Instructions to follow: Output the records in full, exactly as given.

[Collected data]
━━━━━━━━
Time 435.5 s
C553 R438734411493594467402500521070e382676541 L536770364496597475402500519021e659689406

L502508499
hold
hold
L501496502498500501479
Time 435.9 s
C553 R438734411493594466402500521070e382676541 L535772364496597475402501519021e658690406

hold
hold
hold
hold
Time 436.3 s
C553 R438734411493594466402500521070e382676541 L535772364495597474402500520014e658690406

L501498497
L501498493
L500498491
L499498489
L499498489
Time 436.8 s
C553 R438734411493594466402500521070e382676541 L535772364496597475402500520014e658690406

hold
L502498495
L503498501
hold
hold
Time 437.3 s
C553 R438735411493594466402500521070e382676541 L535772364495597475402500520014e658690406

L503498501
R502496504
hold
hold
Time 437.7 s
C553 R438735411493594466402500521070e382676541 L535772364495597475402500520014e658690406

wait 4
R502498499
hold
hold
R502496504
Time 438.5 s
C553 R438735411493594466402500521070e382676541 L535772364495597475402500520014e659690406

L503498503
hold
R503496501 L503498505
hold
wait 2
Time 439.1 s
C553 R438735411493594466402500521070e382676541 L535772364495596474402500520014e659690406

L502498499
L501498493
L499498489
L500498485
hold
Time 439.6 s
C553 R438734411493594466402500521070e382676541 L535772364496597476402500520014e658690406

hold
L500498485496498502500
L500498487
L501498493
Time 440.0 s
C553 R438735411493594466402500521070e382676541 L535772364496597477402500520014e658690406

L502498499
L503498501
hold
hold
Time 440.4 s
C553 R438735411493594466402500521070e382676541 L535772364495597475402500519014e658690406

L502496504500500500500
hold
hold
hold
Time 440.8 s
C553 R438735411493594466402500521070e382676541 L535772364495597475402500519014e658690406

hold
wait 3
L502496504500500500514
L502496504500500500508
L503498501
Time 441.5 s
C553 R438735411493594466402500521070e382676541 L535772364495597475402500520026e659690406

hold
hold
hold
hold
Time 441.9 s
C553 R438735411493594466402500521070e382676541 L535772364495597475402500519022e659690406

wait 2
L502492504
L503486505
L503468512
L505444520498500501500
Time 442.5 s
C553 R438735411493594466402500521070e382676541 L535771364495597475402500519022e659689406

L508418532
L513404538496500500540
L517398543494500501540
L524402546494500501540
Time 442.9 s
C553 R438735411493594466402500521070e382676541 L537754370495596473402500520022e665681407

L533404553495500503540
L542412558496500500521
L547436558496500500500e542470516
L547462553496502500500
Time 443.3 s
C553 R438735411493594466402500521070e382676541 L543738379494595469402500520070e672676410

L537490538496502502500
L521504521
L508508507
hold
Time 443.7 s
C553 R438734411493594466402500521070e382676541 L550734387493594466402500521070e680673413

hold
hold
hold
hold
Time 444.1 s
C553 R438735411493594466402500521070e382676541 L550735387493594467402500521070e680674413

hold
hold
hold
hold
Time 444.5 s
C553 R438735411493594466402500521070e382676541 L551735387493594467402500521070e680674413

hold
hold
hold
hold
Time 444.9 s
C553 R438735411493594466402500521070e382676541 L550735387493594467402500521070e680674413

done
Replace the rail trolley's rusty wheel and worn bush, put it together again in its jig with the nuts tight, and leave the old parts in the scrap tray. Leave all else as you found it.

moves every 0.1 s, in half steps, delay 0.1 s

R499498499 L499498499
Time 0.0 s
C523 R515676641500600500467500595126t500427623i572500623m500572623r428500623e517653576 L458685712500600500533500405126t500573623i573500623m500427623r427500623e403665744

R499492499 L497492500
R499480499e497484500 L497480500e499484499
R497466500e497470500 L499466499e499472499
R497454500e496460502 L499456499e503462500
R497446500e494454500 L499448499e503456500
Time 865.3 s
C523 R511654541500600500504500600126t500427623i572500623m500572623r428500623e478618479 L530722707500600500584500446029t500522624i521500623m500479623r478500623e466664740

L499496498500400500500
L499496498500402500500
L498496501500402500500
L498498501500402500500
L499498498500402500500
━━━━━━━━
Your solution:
Time 435.5 s
C553 R438734411493594467402500521070e382676541 L536770364496597475402500519021e659689406

L502508499
hold
hold
L501496502498500501479
Time 435.9 s
C553 R438734411493594466402500521070e382676541 L535772364496597475402501519021e658690406

hold
hold
hold
hold
Time 436.3 s
C553 R438734411493594466402500521070e382676541 L535772364495597474402500520014e658690406

L501498497
L501498493
L500498491
L499498489
L499498489
Time 436.8 s
C553 R438734411493594466402500521070e382676541 L535772364496597475402500520014e658690406

hold
L502498495
L503498501
hold
hold
Time 437.3 s
C553 R438735411493594466402500521070e382676541 L535772364495597475402500520014e658690406

L503498501
R502496504
hold
hold
Time 437.7 s
C553 R438735411493594466402500521070e382676541 L535772364495597475402500520014e658690406

wait 4
R502498499
hold
hold
R502496504
Time 438.5 s
C553 R438735411493594466402500521070e382676541 L535772364495597475402500520014e659690406

L503498503
hold
R503496501 L503498505
hold
wait 2
Time 439.1 s
C553 R438735411493594466402500521070e382676541 L535772364495596474402500520014e659690406

L502498499
L501498493
L499498489
L500498485
hold
Time 439.6 s
C553 R438734411493594466402500521070e382676541 L535772364496597476402500520014e658690406

hold
L500498485496498502500
L500498487
L501498493
Time 440.0 s
C553 R438735411493594466402500521070e382676541 L535772364496597477402500520014e658690406

L502498499
L503498501
hold
hold
Time 440.4 s
C553 R438735411493594466402500521070e382676541 L535772364495597475402500519014e658690406

L502496504500500500500
hold
hold
hold
Time 440.8 s
C553 R438735411493594466402500521070e382676541 L535772364495597475402500519014e658690406

hold
wait 3
L502496504500500500514
L502496504500500500508
L503498501
Time 441.5 s
C553 R438735411493594466402500521070e382676541 L535772364495597475402500520026e659690406

hold
hold
hold
hold
Time 441.9 s
C553 R438735411493594466402500521070e382676541 L535772364495597475402500519022e659690406

wait 2
L502492504
L503486505
L503468512
L505444520498500501500
Time 442.5 s
C553 R438735411493594466402500521070e382676541 L535771364495597475402500519022e659689406

L508418532
L513404538496500500540
L517398543494500501540
L524402546494500501540
Time 442.9 s
C553 R438735411493594466402500521070e382676541 L537754370495596473402500520022e665681407

L533404553495500503540
L542412558496500500521
L547436558496500500500e542470516
L547462553496502500500
Time 443.3 s
C553 R438735411493594466402500521070e382676541 L543738379494595469402500520070e672676410

L537490538496502502500
L521504521
L508508507
hold
Time 443.7 s
C553 R438734411493594466402500521070e382676541 L550734387493594466402500521070e680673413

hold
hold
hold
hold
Time 444.1 s
C553 R438735411493594466402500521070e382676541 L550735387493594467402500521070e680674413

hold
hold
hold
hold
Time 444.5 s
C553 R438735411493594466402500521070e382676541 L551735387493594467402500521070e680674413

hold
hold
hold
hold
Time 444.9 s
C553 R438735411493594466402500521070e382676541 L550735387493594467402500521070e680674413

done
Replace the rail trolley's rusty wheel and worn bush, put it together again in its jig with the nuts tight, and leave the old parts in the scrap tray. Leave all else as you found it.

moves every 0.1 s, in half steps, delay 0.1 s

R499498499 L499498499
Time 0.0 s
C523 R515676641500600500467500595126t500427623i572500623m500572623r428500623e517653576 L458685712500600500533500405126t500573623i573500623m500427623r427500623e403665744

R499492499 L497492500
R499480499e497484500 L497480500e499484499
R497466500e497470500 L499466499e499472499
R497454500e496460502 L499456499e503462500
R497446500e494454500 L499448499e503456500
Time 865.3 s
C523 R511654541500600500504500600126t500427623i572500623m500572623r428500623e478618479 L530722707500600500584500446029t500522624i521500623m500479623r478500623e466664740

L499496498500400500500
L499496498500402500500
L498496501500402500500
L498498501500402500500
L499498498500402500500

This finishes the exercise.